Witnessing is not an effort. When you are unconcerned the witness arises. Be indifferent to the mind; in the climate of indifference the witness arises. The very idea that you have to stop it is wrong, that you have to still it is wrong, that you have to do something about this constant ongoing process is wrong. You are not required to do anything. If you do anything it won’t help – it will help the trouble, not you. That’s why when you meditate you feel the mind going more mad; when you don’t meditate it is not so mad. When you are meditating you are too concerned with the mind, trying your hardest to make it still. Who are you? And why should you be worried about the mind? What is wrong with it? Allow the thoughts, let them move like clouds.

When you are indifferent, suddenly you are watching. With nothing left to do, what will you do? You can only watch, you can only witness – and in witnessing mind stops. Not that you can stop it. Nobody has ever been able to stop the mind, because the stopper is also part of the mind.

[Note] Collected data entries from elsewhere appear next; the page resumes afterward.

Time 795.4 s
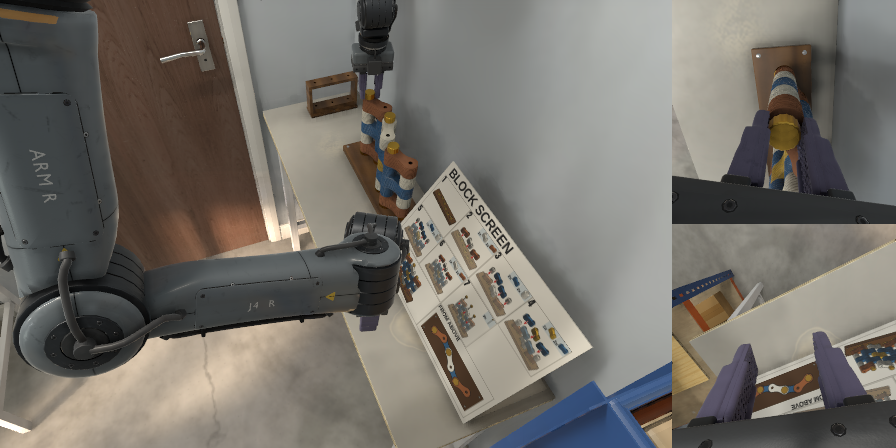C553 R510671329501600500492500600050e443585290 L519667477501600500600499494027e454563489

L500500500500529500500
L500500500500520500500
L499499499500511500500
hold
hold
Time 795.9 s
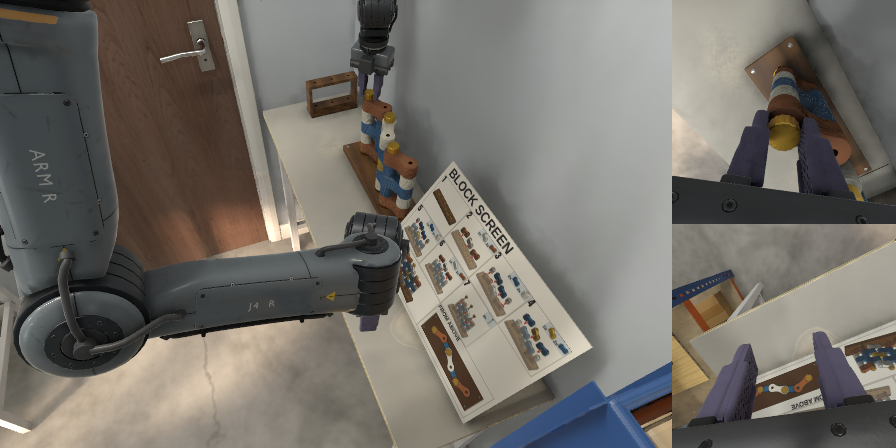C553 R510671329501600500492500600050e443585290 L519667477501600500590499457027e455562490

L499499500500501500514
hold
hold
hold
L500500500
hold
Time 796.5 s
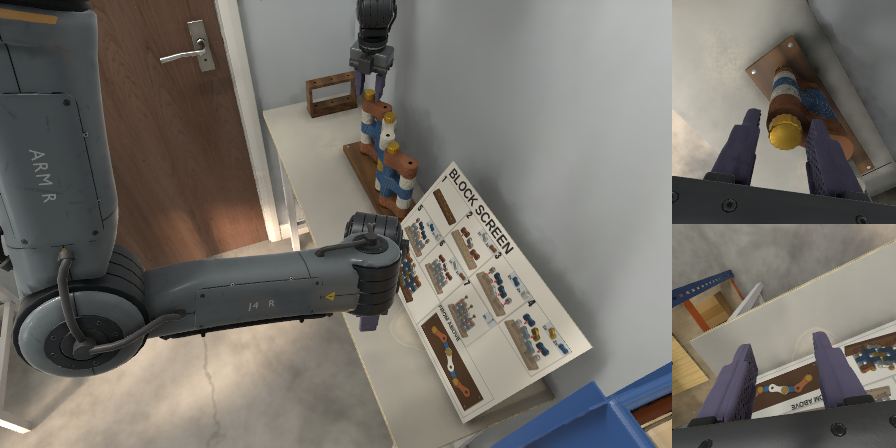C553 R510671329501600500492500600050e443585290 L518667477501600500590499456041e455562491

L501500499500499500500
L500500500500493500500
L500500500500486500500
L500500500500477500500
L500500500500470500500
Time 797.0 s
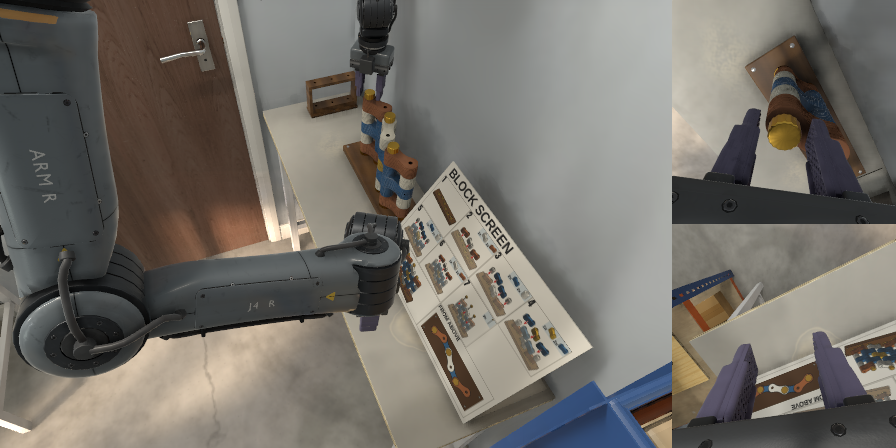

The idea of meditation is part of the mind too – the idea that if you become silent you will attain to the ultimate is also of the mind. So don’t be stupid! The mind cannot silence the mind. Who is asking this question, you or the mind?

You are not aware of yourself at all; it’s the mind playing tricks. The only thing that can be done, and which is possible, is to be indifferent and let the mind go. When you are indifferent suddenly a distance arises between you and the mind. You still listen to it because it is knocking continuously at your doors, but now you are indifferent. Now, inside, you are not worried whether it goes on or stops, you don’t choose. You say to the mind, “If you want to go on, you go on; if you want to stop, you can stop. It is none of my concern.” This unconcern is needed. In this climate of unconcern and indifference the witness arises. Suddenly you see that the mind never belonged to you; it is a computer, it is a mechanism. You are absolutely separate from it.

Drop all efforts to still it and just remain passive, looking at whatsoever is going on. Don’t give direction to the mind; don’t say, “Be like this.” Don’t be a guide to the mind and don’t be a controller. The whole existence is going on, nothing disturbs you – why only this mind, a small computer, a small mechanism? Enjoy it if you can. If you cannot, then be indifferent. And then suddenly one day you find that something which was fast asleep within you is awakening; a new energy is coming up in you – a distance from the mind. And then by and by the mind goes on – far away, far away, far away. Then still it goes on chattering but you know that somewhere far away, near a star it is chattering; you cannot even make sense out of it, what it is saying. And this distance goes on and on and on, and one day suddenly you cannot find where the mind has gone.

This silence is qualitatively different from a silence that you can practice. The real silence comes spontaneously, it is not something to be practiced. If you practice it you can create a false silence also. The mind is so tricky, it can give you a false notion of silence – and that too will belong to the mind. So don’t try hard to still it. Rather, stand aside, by the side of the road, and let the traffic pass. Just watch it, just look at it, with eyes of unconcern, indifference, and the thing that you have been desiring will happen – but not through desire. Because desire will not allow you to be indifferent. Buddha has used a word upeksha; the word means ‘absolute indifference’. And he says that you can never become meditative unless you have attained to upeksha, to indifference. That is the very soil. In that soil the seeds of meditation sprout – and there is no other way.